One highly successful marketing strategy that is less common outside China is the use of gamification through mobile apps to raise brand awareness. Luxury fashion brands like Hermès, Dior and Guerlain have launched successful gaming campaigns on their official WeChat accounts. For example, Hermès has a horseshoe-throwing virtual game, not unlike throwing a poké ball in Pokémon Go. Brands have also adapted classic games such as Tetris and Candy Crush to include their branding and products. Game participants can win rewards by playing, achieving high rankings, or through lucky draws.
For brands, these campaigns mean higher brand engagement and higher conversion rates. Marketers can build shareable social interactions into games. And a mobile-centric strategy also helps generate valuable consumer data, enabling the development of better services and products.
Move at China speed
In September 2021, China’s two largest tech companies, Tencent and Alibaba, opened up their digital empires by unblocking all interoperability between their platforms. For consumers and marketers, it was excellent news, providing more options for different payment systems, and allowing outbound links from each platform to its competitors. For example, friends can now share a link to a Taobao store, owned by Alibaba, directly in WeChat (the most popular messaging app in China), owned by Tencent.
This change was the result of an order by China’s industry minister. The important thing to note is the lightning speed at which it was implemented. There were only three days between Beijing’s directive and implementation.
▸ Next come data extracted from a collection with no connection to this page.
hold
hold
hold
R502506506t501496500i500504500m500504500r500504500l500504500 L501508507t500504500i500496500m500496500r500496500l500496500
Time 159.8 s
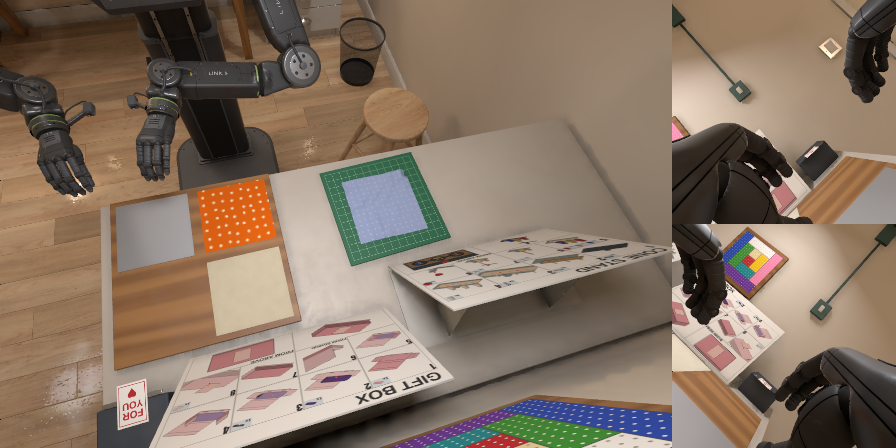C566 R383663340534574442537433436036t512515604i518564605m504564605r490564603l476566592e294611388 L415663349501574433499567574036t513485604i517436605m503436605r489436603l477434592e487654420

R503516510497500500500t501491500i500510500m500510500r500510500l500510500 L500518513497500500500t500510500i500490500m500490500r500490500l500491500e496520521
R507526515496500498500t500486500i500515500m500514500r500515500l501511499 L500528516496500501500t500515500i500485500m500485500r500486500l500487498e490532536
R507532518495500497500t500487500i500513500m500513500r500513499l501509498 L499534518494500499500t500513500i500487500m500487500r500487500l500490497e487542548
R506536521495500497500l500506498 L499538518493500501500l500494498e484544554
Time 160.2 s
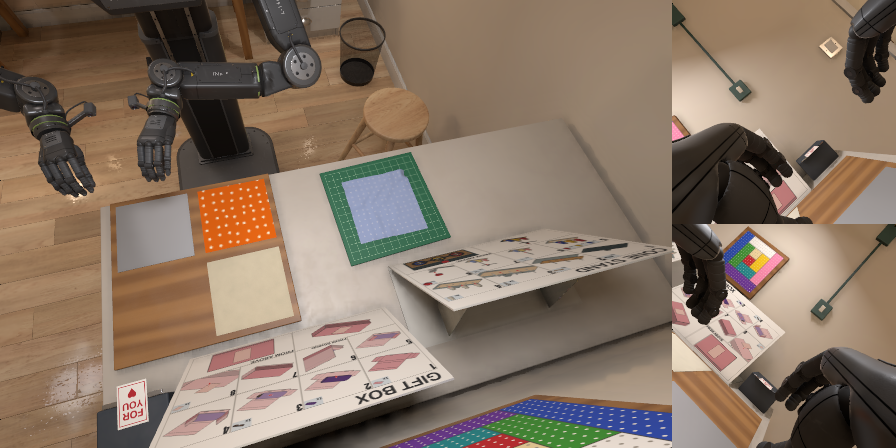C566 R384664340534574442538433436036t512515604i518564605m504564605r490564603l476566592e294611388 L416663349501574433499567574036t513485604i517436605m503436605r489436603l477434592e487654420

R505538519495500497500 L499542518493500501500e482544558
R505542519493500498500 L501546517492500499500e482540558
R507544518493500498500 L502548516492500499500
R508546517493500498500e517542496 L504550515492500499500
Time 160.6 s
In China, major policies can change at a moment’s notice. Companies should build teams that are ready to react, and be prepared to work at ‘China speed’ to gain advantages over their competitors.
Protect intellectual property
A primary concern of foreign businesses operating in China is the theft of their intellectual property (IP), by cybersquatters, counterfeiters, or even the factories making their product. Given the multitude of past examples, which have hit world-leading brands such as Starbucks (pictured left) and Apple, this concern is justified. Yet the picture is improving. James Love, head of IP (UK) at Womble Bond Dickinson, says that there has been “radical improvement in the laws protecting legitimate IP” over the last 20 years.
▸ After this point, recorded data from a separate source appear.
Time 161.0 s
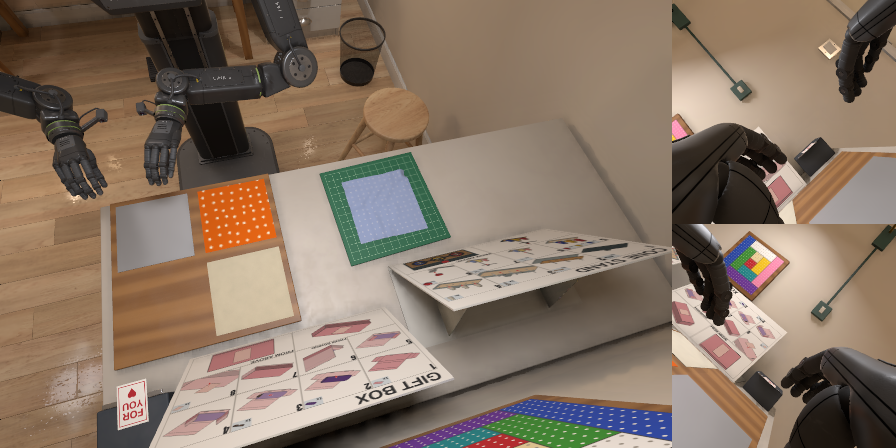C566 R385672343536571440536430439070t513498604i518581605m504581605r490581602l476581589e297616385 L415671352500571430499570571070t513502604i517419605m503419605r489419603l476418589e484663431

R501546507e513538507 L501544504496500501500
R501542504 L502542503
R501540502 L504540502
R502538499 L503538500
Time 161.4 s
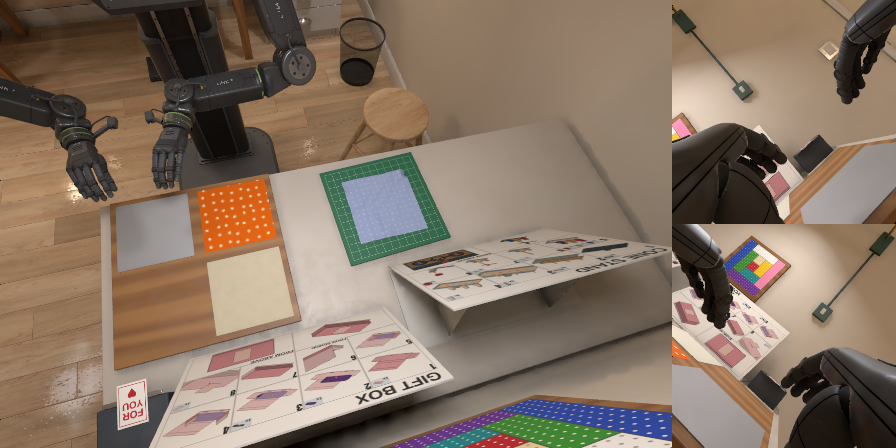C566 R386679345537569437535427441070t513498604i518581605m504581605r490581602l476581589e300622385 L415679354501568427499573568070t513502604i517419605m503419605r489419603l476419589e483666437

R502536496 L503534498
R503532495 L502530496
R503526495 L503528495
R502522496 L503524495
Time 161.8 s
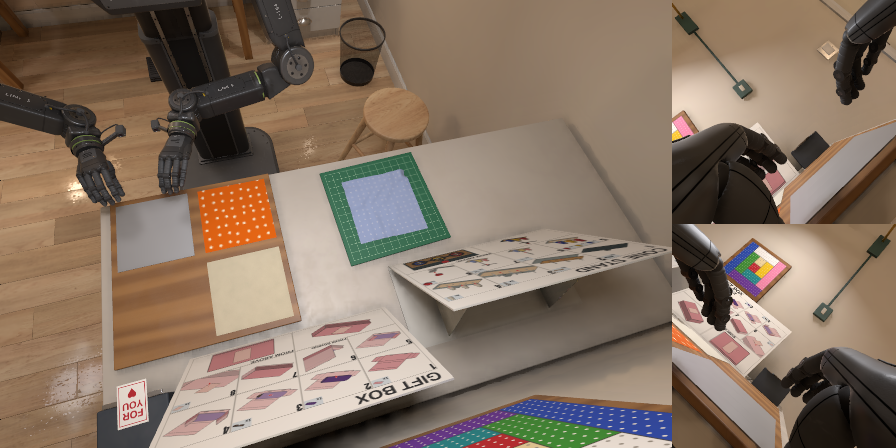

China’s IP law is a ‘first to file’ system however, and Love has seen an increasing incidence of trademark-squatting. While there is the possibility of cancelling a squatter’s ‘bad faith’ registration against a legitimate claim, brands should prioritize the copyright registration of their logos, and English and Chinese versions of their brand name. Choosing an appropriate Chinese character version is critical: visual, oral and meaning perspectives need to be considered, as well as trademark availability. Specialized branding consultancies can often help.
Working with a reputable Chinese IP law firm can also pay dividends in reducing risk, supporting early registration of rights and robust contractual arrangements with Chinese partners. Where a product is made of multiple components, a sensible precaution is sourcing components from different factories, so the final product is less easily copied.
China offers unique opportunities for growth. Compete on brand, speed and intellectual property while adopting a mobile-centric marketing strategy, and you have a winning approach.